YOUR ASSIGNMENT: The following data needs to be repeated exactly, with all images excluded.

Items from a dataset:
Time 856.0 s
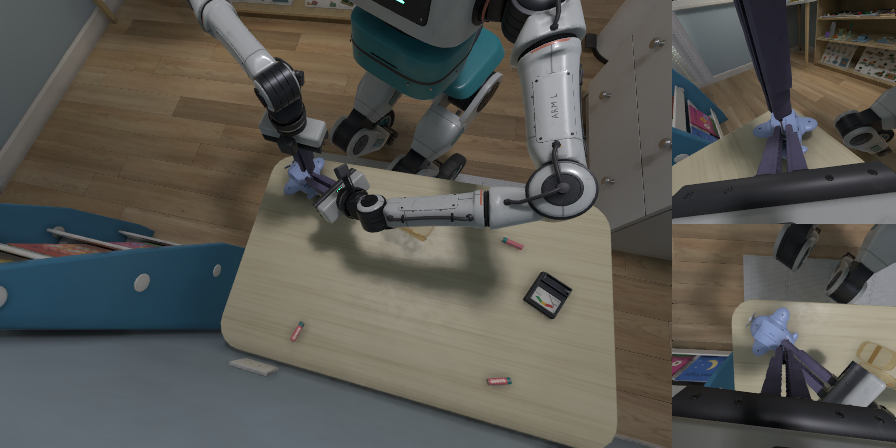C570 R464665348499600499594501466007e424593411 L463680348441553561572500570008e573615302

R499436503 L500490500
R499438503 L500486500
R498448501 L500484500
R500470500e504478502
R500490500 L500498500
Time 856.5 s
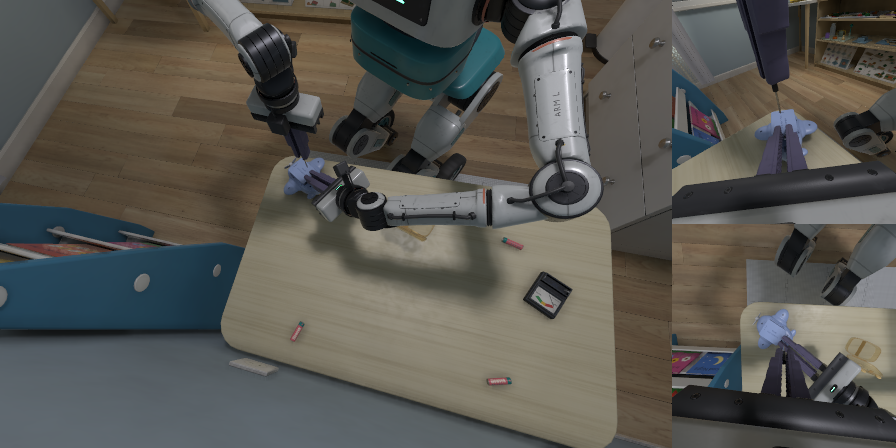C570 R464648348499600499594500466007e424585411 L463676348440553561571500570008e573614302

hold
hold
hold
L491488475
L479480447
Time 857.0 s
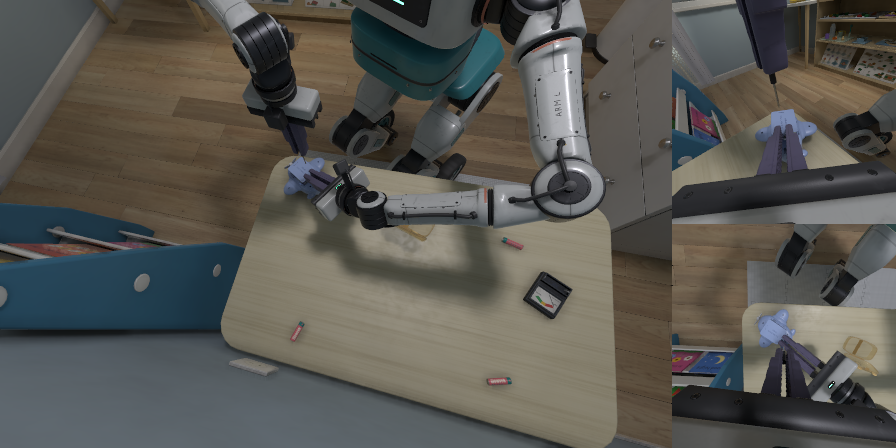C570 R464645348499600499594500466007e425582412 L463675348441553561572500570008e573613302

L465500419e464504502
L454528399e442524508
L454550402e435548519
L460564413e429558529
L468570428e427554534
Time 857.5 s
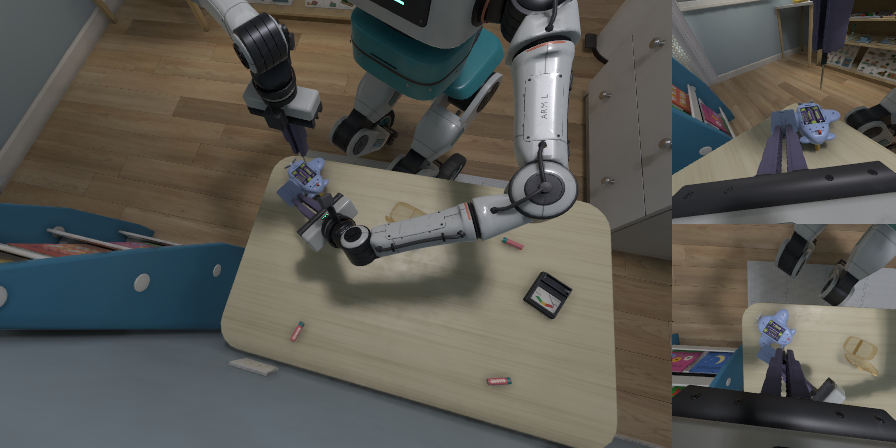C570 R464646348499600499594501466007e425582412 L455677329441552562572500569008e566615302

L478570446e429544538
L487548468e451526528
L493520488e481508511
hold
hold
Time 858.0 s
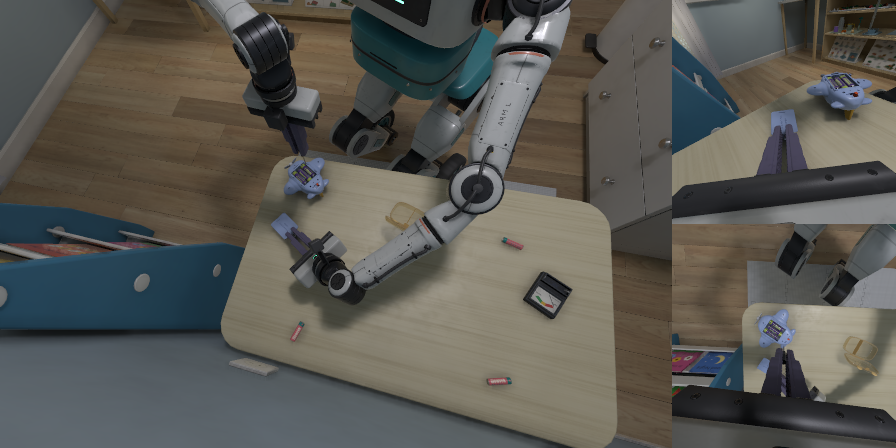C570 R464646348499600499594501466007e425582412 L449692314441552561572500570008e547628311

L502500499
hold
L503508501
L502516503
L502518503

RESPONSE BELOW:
Time 856.0 s
C570 R464665348499600499594501466007e424593411 L463680348441553561572500570008e573615302

R499436503 L500490500
R499438503 L500486500
R498448501 L500484500
R500470500e504478502
R500490500 L500498500
Time 856.5 s
C570 R464648348499600499594500466007e424585411 L463676348440553561571500570008e573614302

hold
hold
hold
L491488475
L479480447
Time 857.0 s
C570 R464645348499600499594500466007e425582412 L463675348441553561572500570008e573613302

L465500419e464504502
L454528399e442524508
L454550402e435548519
L460564413e429558529
L468570428e427554534
Time 857.5 s
C570 R464646348499600499594501466007e425582412 L455677329441552562572500569008e566615302

L478570446e429544538
L487548468e451526528
L493520488e481508511
hold
hold
Time 858.0 s
C570 R464646348499600499594501466007e425582412 L449692314441552561572500570008e547628311

L502500499
hold
L503508501
L502516503
L502518503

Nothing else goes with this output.